Pertinent legislative history is found in the Senate Committee Report on the Internal Revenue Code of 1954 which discusses the purpose of Section 1235, which is likewise applicable to Section 117(q) of the 1939 Code. Quoting from S.Rep. No. 1622, 83d Cong., 2d Sess. 439-440 (1954):
"The section does not detail precisely what constitutes the formal components of a sale or exchange of patent rights beyond requiring that all substantial rights evidenced by the patent * * * should be transferred to the transferee for consideration. This requirement recognizes the basic criteria of a `sale or exchange' under existing law, with the exception noted relating to contingent payments, * * * To illustrate, exclusive licenses to manufacture, use, and sell for the life of the patent, are considered to be `sales or exchanges' because, in substantive effect, all `right, title, and interest' in the patent property is transferred (irrespective of the location of legal title or other formalities of language contained in the license agreement). Moreover, the courts have recognized that an exclusive license agreement in some instances may constitute a sale for tax purposes even where the right to `use' the invention has not been conveyed to the licensee, if it is shown that such failure did not represent the retention of a substantial right under the patent by the licensor. It is the intention of your committee to continue this realistic test, whereby the entire transaction, regardless of formalities, should be examined in its factual context to determine whether or not substantially all rights of the owner in the patent property have been released to the transferee, rather than recognizing less relevant verbal touchstones."

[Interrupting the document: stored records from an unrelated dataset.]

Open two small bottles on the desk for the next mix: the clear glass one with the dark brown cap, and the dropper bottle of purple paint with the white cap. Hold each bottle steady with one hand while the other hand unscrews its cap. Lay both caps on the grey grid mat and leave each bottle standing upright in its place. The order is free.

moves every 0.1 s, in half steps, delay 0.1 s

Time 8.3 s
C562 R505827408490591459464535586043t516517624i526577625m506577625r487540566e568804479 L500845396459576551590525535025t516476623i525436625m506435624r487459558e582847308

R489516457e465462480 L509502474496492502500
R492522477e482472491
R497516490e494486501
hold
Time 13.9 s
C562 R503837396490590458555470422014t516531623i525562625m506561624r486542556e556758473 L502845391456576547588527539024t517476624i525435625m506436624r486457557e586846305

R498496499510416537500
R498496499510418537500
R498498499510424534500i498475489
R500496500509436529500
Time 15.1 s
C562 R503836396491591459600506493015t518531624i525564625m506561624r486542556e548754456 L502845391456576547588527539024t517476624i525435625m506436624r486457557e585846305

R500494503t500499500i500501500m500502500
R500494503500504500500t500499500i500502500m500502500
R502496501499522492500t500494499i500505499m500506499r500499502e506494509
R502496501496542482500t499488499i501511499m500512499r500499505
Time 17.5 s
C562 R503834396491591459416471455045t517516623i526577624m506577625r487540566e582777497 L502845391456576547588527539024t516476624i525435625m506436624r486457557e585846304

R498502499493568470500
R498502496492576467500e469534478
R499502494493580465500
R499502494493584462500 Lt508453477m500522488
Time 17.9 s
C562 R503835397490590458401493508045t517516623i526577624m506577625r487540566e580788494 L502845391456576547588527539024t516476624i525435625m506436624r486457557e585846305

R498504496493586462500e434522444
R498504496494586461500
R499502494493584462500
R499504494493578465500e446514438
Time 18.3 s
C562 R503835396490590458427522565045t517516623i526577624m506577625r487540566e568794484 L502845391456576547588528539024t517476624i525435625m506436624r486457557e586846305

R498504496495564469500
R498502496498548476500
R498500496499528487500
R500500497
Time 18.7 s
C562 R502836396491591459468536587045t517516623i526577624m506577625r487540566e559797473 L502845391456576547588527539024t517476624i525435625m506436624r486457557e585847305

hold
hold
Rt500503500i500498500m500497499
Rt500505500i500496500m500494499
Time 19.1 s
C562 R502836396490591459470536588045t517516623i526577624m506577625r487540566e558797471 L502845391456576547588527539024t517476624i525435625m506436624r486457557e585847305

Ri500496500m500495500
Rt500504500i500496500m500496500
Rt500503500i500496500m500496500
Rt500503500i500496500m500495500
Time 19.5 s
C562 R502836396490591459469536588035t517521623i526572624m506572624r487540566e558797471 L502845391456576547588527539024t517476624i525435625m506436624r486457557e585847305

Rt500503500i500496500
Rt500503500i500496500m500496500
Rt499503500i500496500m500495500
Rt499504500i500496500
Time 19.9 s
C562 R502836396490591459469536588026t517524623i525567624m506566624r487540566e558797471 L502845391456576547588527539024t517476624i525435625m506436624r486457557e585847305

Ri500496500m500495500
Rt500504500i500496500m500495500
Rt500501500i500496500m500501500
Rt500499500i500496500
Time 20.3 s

The position of taxpayer, as I conceive it, is that the licensee was granted exclusive right to manufacture, lease, let, and use the tool. That the only right not granted to licensee was the right to sell the tool in the United States or Canada. The court is told that the right to sell this particular tool is not a "substantial" right under the statutes or the authorities hereinafter cited and discussed. That even though K G was not granted the right to sell, in fact was prohibited from selling in the United States and Canada, taxpayer did not retain any right to sell machines manufactured in the United States because he had no right to manufacture them in the United States or Canada. Plaintiff says that taxpayer did not "retain" any right to manufacture and sell abroad because such right was open to all. Finally, it is taxpayer's position that I cannot look to acts transpiring in 1955 and subsequently because the contract is, they say, unambiguous in its terms.

On the other hand, the position of the government seems to be, the contract as it may, that taxpayer did manufacture or have manufactured in the United States some of these tools, that he did sell them abroad, that most of the sales were consummated in the United States, and that he did profit more by them than he did by the contract with K G in 1956 and subsequent years. The government's position, simply stated, is that they are unable to see how rights which are demonstrably so valuable monetarily can be said to be other than "substantial".

The issue is whether taxpayer transferred "all substantial rights" (Int.Rev. Code of 1939, Sec. 117(q); Int.Rev. Code of 1954, Sec. 1235) in this patent or these patents so as to qualify under these statutes for capital gains treatment.

At the outset Waterman v. Mackenzie, 1891, 138 U.S. 252, 11 S.Ct. 334, 34 L.Ed. 923, must be eliminated from consideration. It did not involve interpretation of tax statutes. Rather, Waterman dealt with the infringement of patent rights and declared a test for determination of whether a patent had been licensed or assigned for suit purposes. Many cases have found Waterman inapposite in the present circumstances. Our own court of appeals did so in Bannister v. United States, 5 Cir., 1958, 262 F.2d 175, 177.

The inapplicability of Waterman to tax questions was first recognized in Parke, Davis Co. v. Commissioner, 1934, 31 B.T.A. 427. Other cases refusing to follow Waterman are Lawrence v. United States, 5 Cir., 1957, 242 F.2d 542, 544, and Rollman v. Commissioner, 4 Cir., 1957, 244 F.2d 634, 637.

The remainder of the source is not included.